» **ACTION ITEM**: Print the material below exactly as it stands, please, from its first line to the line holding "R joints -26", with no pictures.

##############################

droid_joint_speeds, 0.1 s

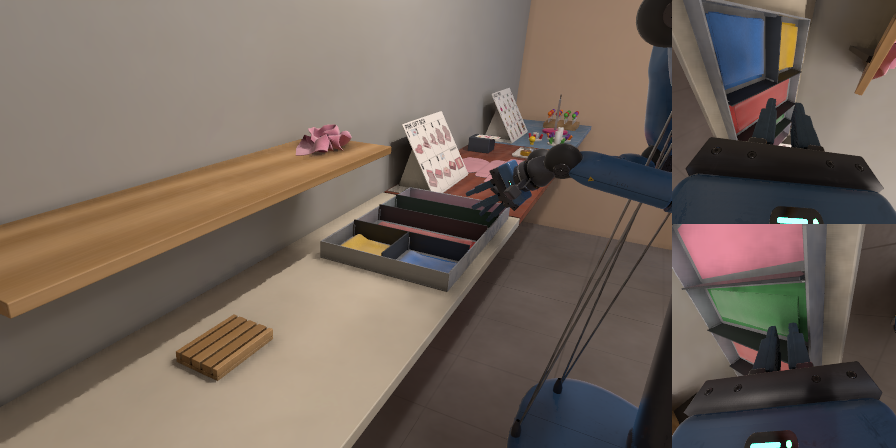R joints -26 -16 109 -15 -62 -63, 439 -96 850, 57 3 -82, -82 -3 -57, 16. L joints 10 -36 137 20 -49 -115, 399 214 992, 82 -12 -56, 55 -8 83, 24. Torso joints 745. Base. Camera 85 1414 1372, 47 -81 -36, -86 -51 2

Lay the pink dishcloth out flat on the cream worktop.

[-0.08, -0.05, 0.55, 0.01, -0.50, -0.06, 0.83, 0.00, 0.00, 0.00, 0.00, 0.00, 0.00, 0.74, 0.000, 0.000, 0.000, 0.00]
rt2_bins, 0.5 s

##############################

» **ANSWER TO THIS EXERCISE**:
droid_joint_speeds, 0.1 s

R joints -26 -16 109 -15 -62 -63, 439 -96 850, 57 3 -82, -82 -3 -57, 16. L joints 10 -36 137 20 -49 -115, 399 214 992, 82 -12 -56, 55 -8 83, 24. Torso joints 745. Base. Camera 85 1414 1372, 47 -81 -36, -86 -51 2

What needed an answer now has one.